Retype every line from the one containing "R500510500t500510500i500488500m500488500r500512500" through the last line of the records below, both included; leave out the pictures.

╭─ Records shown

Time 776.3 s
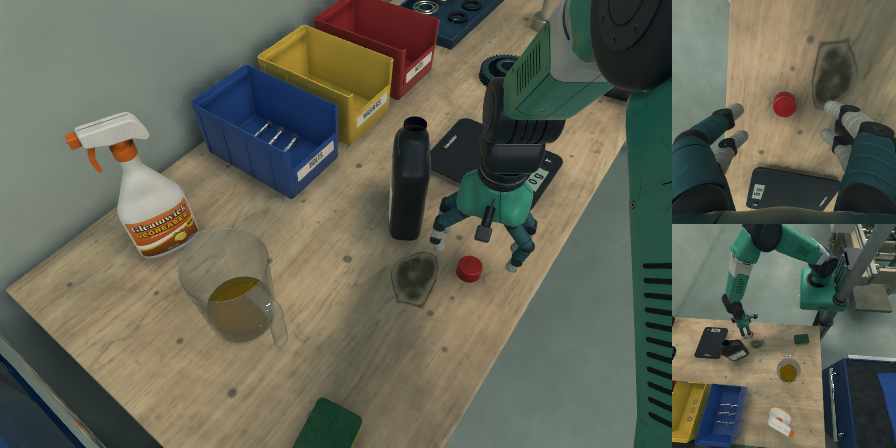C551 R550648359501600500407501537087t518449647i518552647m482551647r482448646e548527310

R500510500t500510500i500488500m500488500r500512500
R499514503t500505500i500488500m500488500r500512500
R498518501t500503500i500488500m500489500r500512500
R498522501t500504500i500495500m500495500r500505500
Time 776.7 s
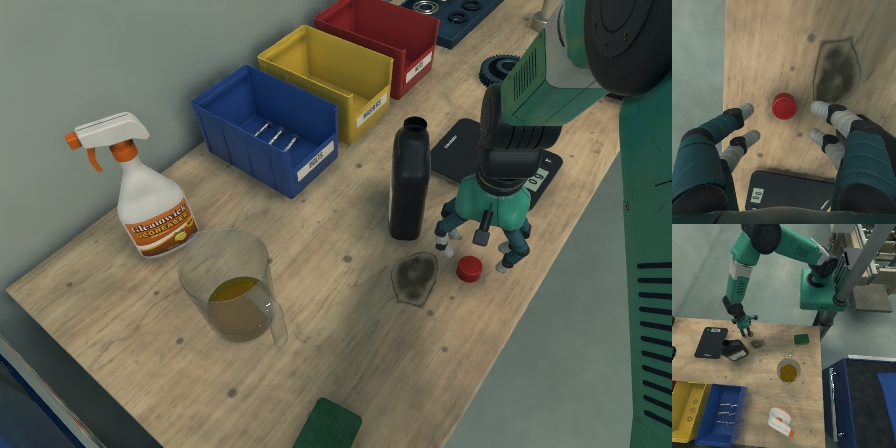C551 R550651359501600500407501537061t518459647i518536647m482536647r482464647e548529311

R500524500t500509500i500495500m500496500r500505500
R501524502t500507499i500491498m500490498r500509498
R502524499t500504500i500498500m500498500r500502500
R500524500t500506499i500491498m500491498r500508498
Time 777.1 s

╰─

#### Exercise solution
R500510500t500510500i500488500m500488500r500512500
R499514503t500505500i500488500m500488500r500512500
R498518501t500503500i500488500m500489500r500512500
R498522501t500504500i500495500m500495500r500505500
Time 776.7 s
C551 R550651359501600500407501537061t518459647i518536647m482536647r482464647e548529311

R500524500t500509500i500495500m500496500r500505500
R501524502t500507499i500491498m500490498r500509498
R502524499t500504500i500498500m500498500r500502500
R500524500t500506499i500491498m500491498r500508498
Time 777.1 s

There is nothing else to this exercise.